Republicans Learn You Go to War with the Soldiers You Have
In December 2004, Defense Secretary Donald Rumsfeld lectured American troops worried about vital equipment shortages plaguing U.S. combat forces in Iraq. "You go to war with the army you have," Rumsfeld pontificated, "not the army you might want or wish to have at a later time."
Now, Republicans are learning, Rumsfeld's condescending maxim applies to the soldiers themselves. Apoplectic that the Obama administration like so many before it exchanged enemy prisoners for an American POW, conservatives are blasting Sgt. Bowe Bergdahl as a deserter, a traitor and worse. But whatever Bergdahl's personal struggles and the details of his capture may have been, the American commitment to leave no man behind doesn't have an asterisk next to it. And when only one percent of the nation takes up arms in its defense, the other 310 million-plus Americans' first reaction should be gratitude for their service, not second-guessing.
And what goes for our supposed villains applies to our heroes as well. Ten years ago in April, Army Ranger Pat Tillman was killed in a friendly fire incident in Afghanistan that the Pentagon and the Bush administration tried for years to cover up. But when Americans learned that Tillman opposed the war in Iraq and was an atheist, many of the same voices of the right declared it simply couldn't be so. Ranger Tillman, it turned out, called the Bush administration's drive to war in Iraq "illegal and unjust," an "imperial folly that was doing long-term damage to US interests." As Dave Zirin recalled in 2005, that was more than some of Tillman's conservative hagiographers could stomach:
"I don't believe it," seethed Ann Coulter.
Her contempt was directed at a September 25 San Francisco Chronicle story reporting that former NFL star and Army Ranger war hero Pat Tillman, who was killed in Afghanistan last year, believed the US war on Iraq was "f***ing illegal" and counted Noam Chomsky among his favorite authors. It must have been quite a moment for Coulter, who upon Tillman's death described him in her inimitably creepy fashion as "an American original--virtuous, pure and masculine like only an American male can be." She tried to discredit the story as San Francisco agitprop, but this approach ran into a slight problem: The article's source was Pat Tillman's mother, Mary.
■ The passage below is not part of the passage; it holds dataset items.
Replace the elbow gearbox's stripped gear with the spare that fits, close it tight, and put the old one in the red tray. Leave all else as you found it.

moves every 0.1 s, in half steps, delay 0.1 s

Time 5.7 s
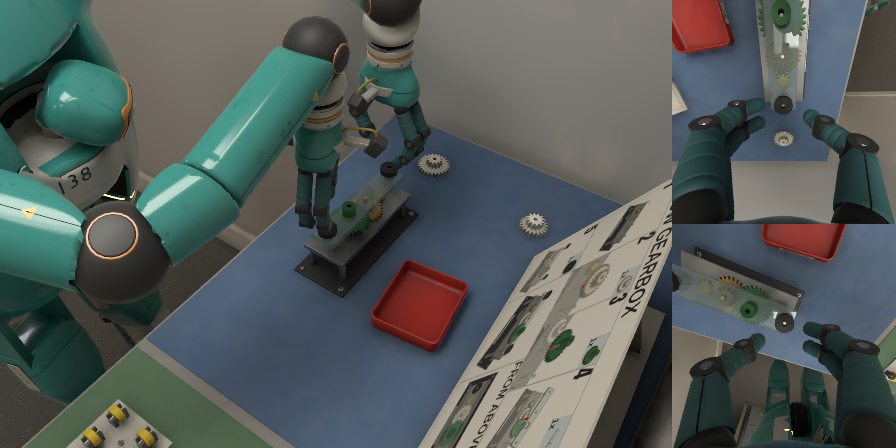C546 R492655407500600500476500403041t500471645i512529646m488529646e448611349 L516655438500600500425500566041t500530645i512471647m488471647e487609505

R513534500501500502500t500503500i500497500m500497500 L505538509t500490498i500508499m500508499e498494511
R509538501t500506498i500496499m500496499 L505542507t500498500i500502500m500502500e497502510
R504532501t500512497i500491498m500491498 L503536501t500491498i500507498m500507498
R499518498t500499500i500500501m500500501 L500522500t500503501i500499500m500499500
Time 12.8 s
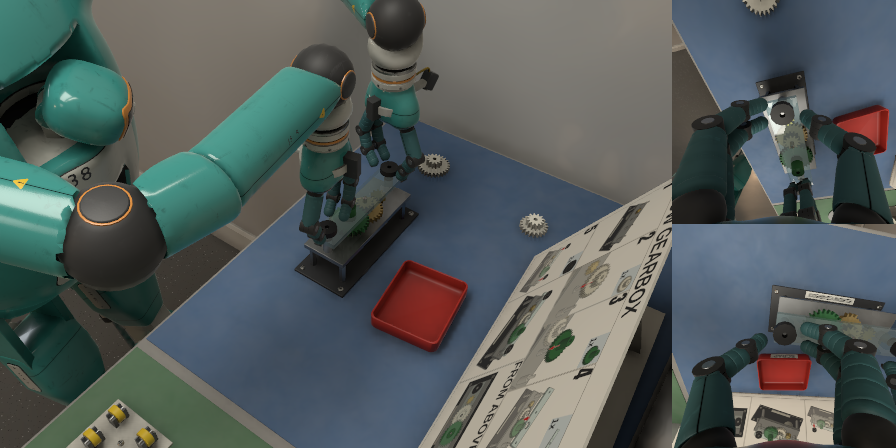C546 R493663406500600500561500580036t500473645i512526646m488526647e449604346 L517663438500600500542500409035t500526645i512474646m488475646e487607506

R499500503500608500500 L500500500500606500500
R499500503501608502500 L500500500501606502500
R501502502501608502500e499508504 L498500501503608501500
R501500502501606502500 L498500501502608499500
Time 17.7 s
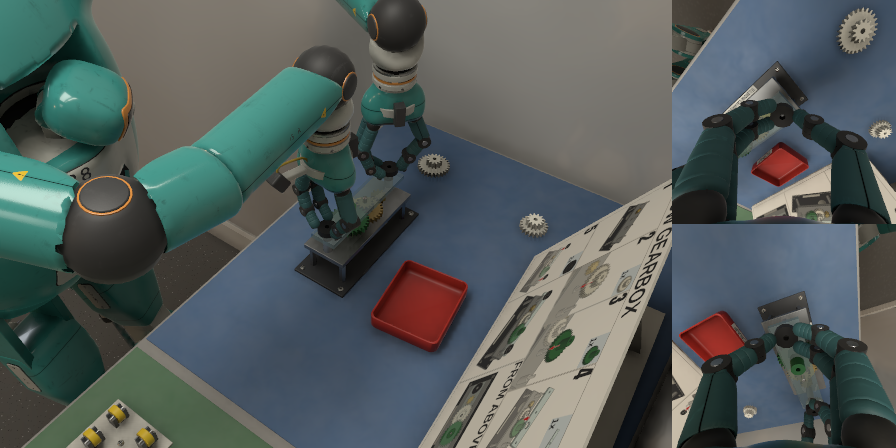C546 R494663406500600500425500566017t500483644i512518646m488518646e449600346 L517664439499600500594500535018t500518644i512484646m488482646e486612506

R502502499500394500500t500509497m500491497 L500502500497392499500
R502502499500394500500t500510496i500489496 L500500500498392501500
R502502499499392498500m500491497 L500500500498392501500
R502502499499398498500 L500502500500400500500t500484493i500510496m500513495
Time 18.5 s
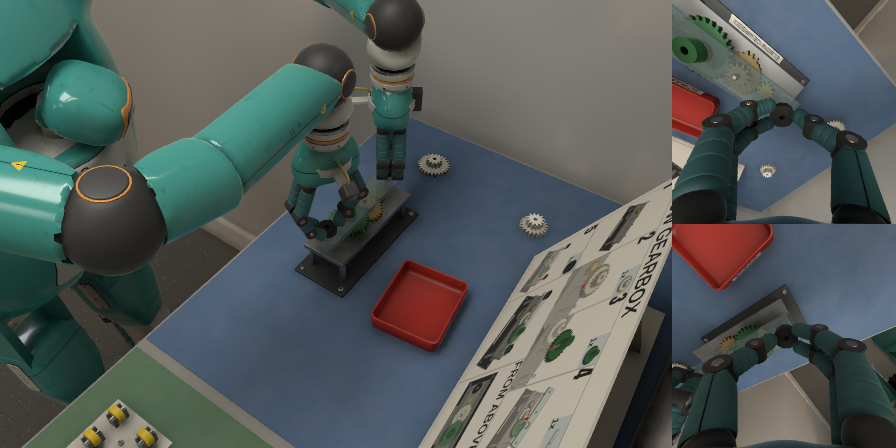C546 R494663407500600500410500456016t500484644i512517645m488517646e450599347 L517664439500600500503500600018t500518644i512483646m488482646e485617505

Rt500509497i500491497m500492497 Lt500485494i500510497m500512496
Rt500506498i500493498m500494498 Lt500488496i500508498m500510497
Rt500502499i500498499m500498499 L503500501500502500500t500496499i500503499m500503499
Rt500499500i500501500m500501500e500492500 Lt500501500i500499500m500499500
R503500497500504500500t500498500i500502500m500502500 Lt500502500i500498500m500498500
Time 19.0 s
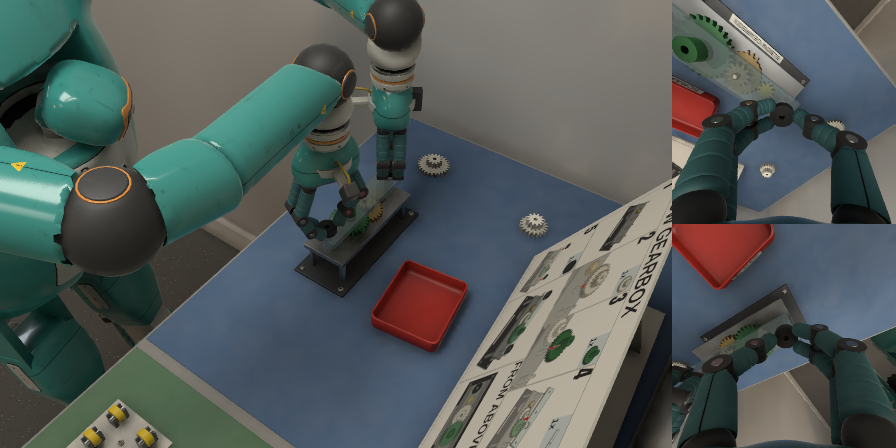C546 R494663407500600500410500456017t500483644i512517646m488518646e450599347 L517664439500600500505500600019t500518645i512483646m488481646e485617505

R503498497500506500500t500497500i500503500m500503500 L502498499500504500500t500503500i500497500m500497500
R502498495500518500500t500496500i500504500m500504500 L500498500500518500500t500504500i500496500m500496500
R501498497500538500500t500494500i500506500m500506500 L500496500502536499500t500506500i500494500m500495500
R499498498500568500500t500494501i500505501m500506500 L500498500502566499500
Tillman's brother and fellow Ranger Richard presented a problem for those who tried to cover up Tillman's death and misappropriate his life. As he bluntly put it at his older brother's public memorial service:
"He's not with God, he's fucking dead. He's not religious. Thanks for your thoughts, but he's fucking dead."
But for the right-wing historical revisionism project that is Conservapedia ("Pat Tillman Was Not An Atheist"), the truth about Tillman's faith (or lack of it) from his own family was simply unbearable.
So, too, is the sobering thought that the lives of American soldiers were lost in the effort to rescue Bowe Bergdahl. Their loss is irreplaceable and immeasurable. The cost is made higher by the exchange of five Taliban prisoners in order to save this one soldier, a painful reminder of wounds from 9/11 still unhealed.
But we have always paid that price. Americans leave no soldier behind. Whether we like him or not.